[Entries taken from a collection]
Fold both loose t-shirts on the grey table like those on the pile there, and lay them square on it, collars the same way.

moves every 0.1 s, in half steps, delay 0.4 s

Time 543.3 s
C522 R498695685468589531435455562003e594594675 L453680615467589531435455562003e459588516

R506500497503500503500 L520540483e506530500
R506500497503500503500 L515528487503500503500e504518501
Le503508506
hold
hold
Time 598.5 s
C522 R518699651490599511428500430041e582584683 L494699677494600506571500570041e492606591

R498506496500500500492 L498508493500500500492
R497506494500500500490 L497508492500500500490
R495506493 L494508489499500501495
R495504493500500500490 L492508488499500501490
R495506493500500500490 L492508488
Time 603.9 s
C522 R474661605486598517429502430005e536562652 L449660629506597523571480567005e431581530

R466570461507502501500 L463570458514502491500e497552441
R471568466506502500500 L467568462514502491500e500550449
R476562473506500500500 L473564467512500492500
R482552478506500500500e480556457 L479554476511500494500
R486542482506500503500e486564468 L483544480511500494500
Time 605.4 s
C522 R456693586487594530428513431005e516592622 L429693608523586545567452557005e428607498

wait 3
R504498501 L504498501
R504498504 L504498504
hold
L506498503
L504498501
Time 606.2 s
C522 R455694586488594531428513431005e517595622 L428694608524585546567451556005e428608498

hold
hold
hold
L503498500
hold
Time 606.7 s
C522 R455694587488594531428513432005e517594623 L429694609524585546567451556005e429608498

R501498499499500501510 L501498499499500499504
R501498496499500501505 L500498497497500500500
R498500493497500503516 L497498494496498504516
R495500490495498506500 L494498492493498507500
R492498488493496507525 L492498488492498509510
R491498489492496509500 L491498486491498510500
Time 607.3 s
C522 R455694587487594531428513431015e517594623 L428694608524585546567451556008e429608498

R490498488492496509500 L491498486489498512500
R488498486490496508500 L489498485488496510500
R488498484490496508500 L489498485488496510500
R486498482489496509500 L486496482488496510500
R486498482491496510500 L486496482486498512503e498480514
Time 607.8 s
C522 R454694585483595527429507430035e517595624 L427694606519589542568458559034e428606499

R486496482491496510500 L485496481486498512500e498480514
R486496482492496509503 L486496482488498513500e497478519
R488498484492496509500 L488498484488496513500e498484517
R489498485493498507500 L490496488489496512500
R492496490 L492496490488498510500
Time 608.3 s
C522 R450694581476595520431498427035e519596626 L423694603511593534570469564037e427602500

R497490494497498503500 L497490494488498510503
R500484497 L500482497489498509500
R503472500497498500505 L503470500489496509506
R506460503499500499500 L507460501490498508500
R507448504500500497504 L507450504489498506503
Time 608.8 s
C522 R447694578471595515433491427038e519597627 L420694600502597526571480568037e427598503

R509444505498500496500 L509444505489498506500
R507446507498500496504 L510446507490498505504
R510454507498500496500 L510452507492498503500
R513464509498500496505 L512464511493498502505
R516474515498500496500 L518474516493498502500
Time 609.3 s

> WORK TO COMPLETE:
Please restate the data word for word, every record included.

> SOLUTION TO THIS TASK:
Fold both loose t-shirts on the grey table like those on the pile there, and lay them square on it, collars the same way.

moves every 0.1 s, in half steps, delay 0.4 s

Time 543.3 s
C522 R498695685468589531435455562003e594594675 L453680615467589531435455562003e459588516

R506500497503500503500 L520540483e506530500
R506500497503500503500 L515528487503500503500e504518501
Le503508506
hold
hold
Time 598.5 s
C522 R518699651490599511428500430041e582584683 L494699677494600506571500570041e492606591

R498506496500500500492 L498508493500500500492
R497506494500500500490 L497508492500500500490
R495506493 L494508489499500501495
R495504493500500500490 L492508488499500501490
R495506493500500500490 L492508488
Time 603.9 s
C522 R474661605486598517429502430005e536562652 L449660629506597523571480567005e431581530

R466570461507502501500 L463570458514502491500e497552441
R471568466506502500500 L467568462514502491500e500550449
R476562473506500500500 L473564467512500492500
R482552478506500500500e480556457 L479554476511500494500
R486542482506500503500e486564468 L483544480511500494500
Time 605.4 s
C522 R456693586487594530428513431005e516592622 L429693608523586545567452557005e428607498

wait 3
R504498501 L504498501
R504498504 L504498504
hold
L506498503
L504498501
Time 606.2 s
C522 R455694586488594531428513431005e517595622 L428694608524585546567451556005e428608498

hold
hold
hold
L503498500
hold
Time 606.7 s
C522 R455694587488594531428513432005e517594623 L429694609524585546567451556005e429608498

R501498499499500501510 L501498499499500499504
R501498496499500501505 L500498497497500500500
R498500493497500503516 L497498494496498504516
R495500490495498506500 L494498492493498507500
R492498488493496507525 L492498488492498509510
R491498489492496509500 L491498486491498510500
Time 607.3 s
C522 R455694587487594531428513431015e517594623 L428694608524585546567451556008e429608498

R490498488492496509500 L491498486489498512500
R488498486490496508500 L489498485488496510500
R488498484490496508500 L489498485488496510500
R486498482489496509500 L486496482488496510500
R486498482491496510500 L486496482486498512503e498480514
Time 607.8 s
C522 R454694585483595527429507430035e517595624 L427694606519589542568458559034e428606499

R486496482491496510500 L485496481486498512500e498480514
R486496482492496509503 L486496482488498513500e497478519
R488498484492496509500 L488498484488496513500e498484517
R489498485493498507500 L490496488489496512500
R492496490 L492496490488498510500
Time 608.3 s
C522 R450694581476595520431498427035e519596626 L423694603511593534570469564037e427602500

R497490494497498503500 L497490494488498510503
R500484497 L500482497489498509500
R503472500497498500505 L503470500489496509506
R506460503499500499500 L507460501490498508500
R507448504500500497504 L507450504489498506503
Time 608.8 s
C522 R447694578471595515433491427038e519597627 L420694600502597526571480568037e427598503

R509444505498500496500 L509444505489498506500
R507446507498500496504 L510446507490498505504
R510454507498500496500 L510452507492498503500
R513464509498500496505 L512464511493498502505
R516474515498500496500 L518474516493498502500
Time 609.3 s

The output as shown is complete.